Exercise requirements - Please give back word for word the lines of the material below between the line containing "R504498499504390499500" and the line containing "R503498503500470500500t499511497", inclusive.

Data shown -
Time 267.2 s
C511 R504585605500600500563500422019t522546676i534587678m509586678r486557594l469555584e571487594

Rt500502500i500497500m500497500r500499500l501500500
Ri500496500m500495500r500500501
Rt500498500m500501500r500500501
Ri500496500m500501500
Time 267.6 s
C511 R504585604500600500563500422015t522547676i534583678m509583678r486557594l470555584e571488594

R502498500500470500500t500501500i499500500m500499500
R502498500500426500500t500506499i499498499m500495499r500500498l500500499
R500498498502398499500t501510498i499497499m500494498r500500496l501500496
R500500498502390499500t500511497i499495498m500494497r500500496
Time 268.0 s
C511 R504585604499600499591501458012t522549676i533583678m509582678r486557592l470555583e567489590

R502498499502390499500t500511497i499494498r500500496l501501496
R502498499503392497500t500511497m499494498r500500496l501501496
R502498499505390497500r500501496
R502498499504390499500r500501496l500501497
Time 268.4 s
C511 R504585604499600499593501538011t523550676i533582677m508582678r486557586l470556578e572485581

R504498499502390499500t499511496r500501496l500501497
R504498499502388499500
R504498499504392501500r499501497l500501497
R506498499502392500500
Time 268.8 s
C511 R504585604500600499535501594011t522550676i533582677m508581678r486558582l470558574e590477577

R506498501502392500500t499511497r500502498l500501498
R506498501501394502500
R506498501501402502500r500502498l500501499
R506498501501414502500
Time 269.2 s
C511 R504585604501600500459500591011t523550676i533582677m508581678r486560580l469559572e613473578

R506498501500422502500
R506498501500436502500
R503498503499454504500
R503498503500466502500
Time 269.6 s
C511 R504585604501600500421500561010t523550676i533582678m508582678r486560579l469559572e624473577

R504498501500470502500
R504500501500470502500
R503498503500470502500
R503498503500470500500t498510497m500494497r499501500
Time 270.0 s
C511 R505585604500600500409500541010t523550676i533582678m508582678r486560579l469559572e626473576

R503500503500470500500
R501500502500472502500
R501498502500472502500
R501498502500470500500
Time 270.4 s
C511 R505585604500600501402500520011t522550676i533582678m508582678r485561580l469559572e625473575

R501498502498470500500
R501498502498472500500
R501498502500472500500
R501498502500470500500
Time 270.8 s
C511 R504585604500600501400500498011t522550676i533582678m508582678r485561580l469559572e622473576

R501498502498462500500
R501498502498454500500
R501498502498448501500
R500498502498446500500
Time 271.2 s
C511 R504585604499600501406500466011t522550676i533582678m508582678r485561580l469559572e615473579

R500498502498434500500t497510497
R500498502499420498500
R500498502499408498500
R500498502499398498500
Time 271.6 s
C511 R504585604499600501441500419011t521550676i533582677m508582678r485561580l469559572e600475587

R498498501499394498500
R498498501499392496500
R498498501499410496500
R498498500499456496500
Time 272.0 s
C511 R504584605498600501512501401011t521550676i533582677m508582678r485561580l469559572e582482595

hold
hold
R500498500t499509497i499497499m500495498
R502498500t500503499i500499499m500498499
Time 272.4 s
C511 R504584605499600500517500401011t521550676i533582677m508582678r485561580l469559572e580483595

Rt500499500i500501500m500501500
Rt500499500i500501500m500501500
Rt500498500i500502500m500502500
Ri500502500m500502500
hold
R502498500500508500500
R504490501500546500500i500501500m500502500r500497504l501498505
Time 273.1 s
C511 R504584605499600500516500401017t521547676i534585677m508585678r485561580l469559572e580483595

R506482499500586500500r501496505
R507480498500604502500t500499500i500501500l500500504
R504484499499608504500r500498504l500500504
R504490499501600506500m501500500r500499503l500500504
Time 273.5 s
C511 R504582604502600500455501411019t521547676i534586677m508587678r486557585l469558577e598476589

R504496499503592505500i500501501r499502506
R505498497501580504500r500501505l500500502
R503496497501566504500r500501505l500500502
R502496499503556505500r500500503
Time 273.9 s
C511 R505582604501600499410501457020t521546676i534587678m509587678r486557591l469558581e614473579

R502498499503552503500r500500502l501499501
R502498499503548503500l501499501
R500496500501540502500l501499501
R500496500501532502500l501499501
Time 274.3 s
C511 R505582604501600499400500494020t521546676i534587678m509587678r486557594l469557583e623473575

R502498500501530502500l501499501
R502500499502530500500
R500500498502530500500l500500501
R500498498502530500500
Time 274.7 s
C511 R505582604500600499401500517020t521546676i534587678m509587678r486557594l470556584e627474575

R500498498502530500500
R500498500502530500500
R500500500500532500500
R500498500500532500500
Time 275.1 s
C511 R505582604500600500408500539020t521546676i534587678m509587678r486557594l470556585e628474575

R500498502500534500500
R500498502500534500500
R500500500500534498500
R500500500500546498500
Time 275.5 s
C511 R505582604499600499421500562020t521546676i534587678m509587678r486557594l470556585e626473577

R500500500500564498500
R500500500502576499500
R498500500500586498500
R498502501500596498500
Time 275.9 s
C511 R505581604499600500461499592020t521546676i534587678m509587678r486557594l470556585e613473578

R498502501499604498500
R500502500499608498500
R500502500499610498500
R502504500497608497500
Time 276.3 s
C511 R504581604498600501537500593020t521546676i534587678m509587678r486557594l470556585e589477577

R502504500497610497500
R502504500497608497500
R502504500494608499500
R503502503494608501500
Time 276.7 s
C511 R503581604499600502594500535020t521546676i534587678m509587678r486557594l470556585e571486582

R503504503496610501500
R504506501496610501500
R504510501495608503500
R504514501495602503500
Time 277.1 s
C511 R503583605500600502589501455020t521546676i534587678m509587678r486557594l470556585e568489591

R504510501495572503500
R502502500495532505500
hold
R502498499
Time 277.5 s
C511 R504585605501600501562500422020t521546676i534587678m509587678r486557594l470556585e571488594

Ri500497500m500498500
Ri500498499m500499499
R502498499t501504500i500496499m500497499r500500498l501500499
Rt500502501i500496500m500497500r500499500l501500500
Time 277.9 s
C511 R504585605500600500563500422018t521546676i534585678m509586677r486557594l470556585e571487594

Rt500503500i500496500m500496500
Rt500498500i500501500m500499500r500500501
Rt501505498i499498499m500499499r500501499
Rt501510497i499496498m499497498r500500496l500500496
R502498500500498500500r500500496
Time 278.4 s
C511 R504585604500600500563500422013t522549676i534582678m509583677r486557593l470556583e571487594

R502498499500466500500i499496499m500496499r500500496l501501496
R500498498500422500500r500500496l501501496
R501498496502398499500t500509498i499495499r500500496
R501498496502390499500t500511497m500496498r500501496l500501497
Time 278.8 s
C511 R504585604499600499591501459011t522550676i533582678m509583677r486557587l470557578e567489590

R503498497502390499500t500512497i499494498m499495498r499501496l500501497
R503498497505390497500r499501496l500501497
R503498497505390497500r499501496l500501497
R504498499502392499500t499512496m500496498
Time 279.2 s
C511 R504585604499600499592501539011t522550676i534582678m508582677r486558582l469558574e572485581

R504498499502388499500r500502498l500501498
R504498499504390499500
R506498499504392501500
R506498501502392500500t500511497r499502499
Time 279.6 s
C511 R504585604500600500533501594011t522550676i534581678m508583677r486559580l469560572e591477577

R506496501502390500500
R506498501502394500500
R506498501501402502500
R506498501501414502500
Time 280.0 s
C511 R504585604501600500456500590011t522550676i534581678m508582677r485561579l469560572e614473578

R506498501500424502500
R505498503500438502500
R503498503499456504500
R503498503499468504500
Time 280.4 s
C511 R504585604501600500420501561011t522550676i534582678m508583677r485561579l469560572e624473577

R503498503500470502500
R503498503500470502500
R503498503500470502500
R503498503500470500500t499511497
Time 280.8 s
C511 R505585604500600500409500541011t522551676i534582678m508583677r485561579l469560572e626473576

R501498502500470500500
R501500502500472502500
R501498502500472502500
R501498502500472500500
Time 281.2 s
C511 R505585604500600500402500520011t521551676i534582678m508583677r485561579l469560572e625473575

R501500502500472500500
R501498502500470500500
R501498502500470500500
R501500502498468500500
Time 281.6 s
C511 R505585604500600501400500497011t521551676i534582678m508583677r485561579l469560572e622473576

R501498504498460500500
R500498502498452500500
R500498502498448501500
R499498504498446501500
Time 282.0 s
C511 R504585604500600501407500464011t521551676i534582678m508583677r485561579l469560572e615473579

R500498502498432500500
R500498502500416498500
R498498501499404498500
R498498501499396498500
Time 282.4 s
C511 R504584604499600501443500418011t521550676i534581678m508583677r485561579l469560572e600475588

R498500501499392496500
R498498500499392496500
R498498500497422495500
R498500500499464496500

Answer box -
R504498499504390499500
R506498499504392501500
R506498501502392500500t500511497r499502499
Time 279.6 s
C511 R504585604500600500533501594011t522550676i534581678m508583677r486559580l469560572e591477577

R506496501502390500500
R506498501502394500500
R506498501501402502500
R506498501501414502500
Time 280.0 s
C511 R504585604501600500456500590011t522550676i534581678m508582677r485561579l469560572e614473578

R506498501500424502500
R505498503500438502500
R503498503499456504500
R503498503499468504500
Time 280.4 s
C511 R504585604501600500420501561011t522550676i534582678m508583677r485561579l469560572e624473577

R503498503500470502500
R503498503500470502500
R503498503500470502500
R503498503500470500500t499511497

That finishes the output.